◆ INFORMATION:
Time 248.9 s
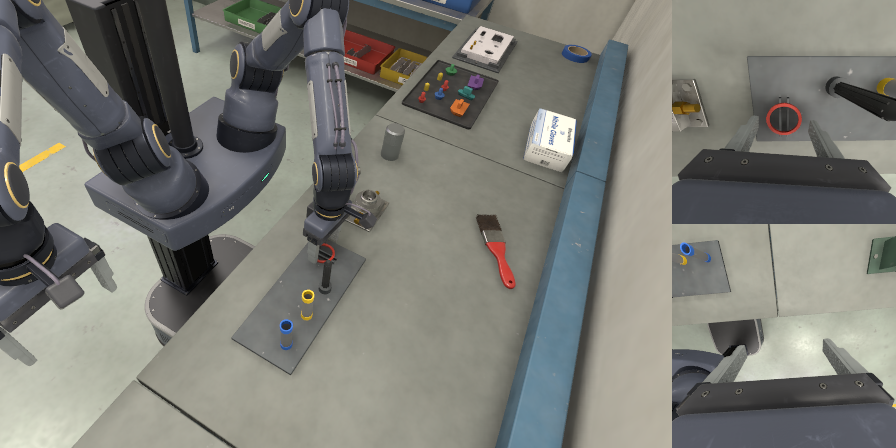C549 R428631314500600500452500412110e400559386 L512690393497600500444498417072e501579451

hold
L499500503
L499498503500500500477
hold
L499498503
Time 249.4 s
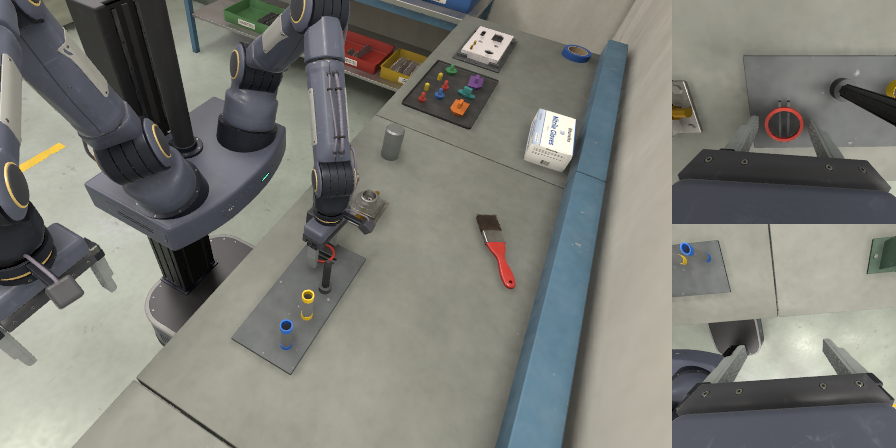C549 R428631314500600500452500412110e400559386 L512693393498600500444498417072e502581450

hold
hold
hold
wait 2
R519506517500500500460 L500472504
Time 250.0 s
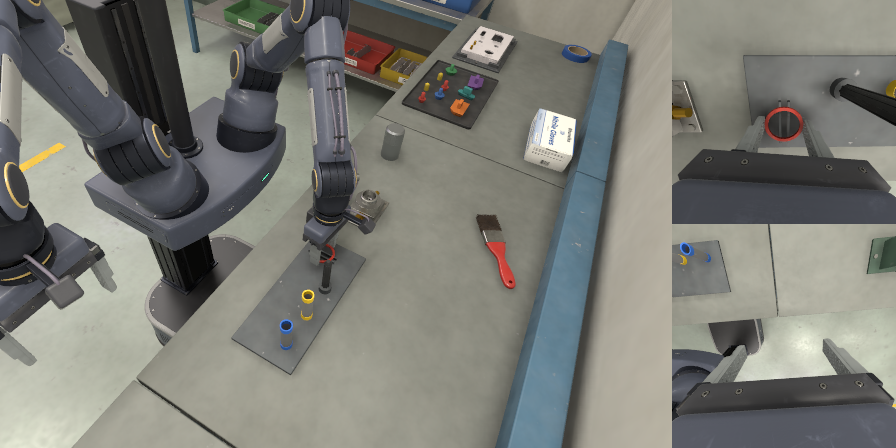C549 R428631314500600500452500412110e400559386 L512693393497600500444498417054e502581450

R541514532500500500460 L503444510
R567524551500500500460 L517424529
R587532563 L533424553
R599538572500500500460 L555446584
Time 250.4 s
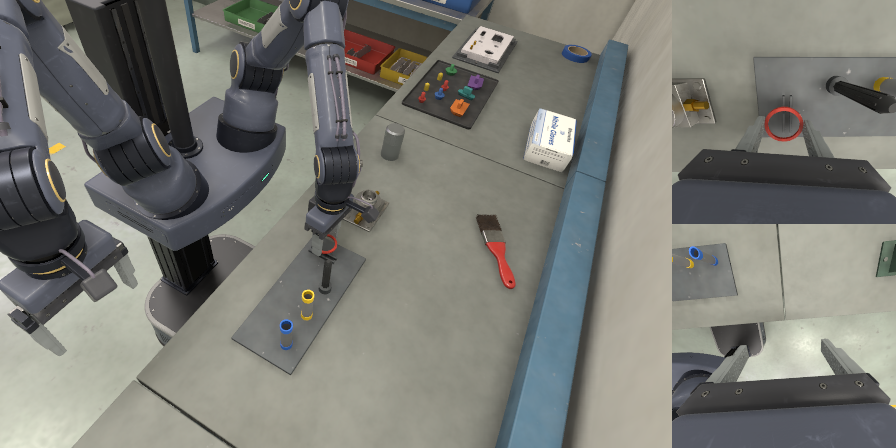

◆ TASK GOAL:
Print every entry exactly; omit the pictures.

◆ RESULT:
Time 248.9 s
C549 R428631314500600500452500412110e400559386 L512690393497600500444498417072e501579451

hold
L499500503
L499498503500500500477
hold
L499498503
Time 249.4 s
C549 R428631314500600500452500412110e400559386 L512693393498600500444498417072e502581450

hold
hold
hold
wait 2
R519506517500500500460 L500472504
Time 250.0 s
C549 R428631314500600500452500412110e400559386 L512693393497600500444498417054e502581450

R541514532500500500460 L503444510
R567524551500500500460 L517424529
R587532563 L533424553
R599538572500500500460 L555446584
Time 250.4 s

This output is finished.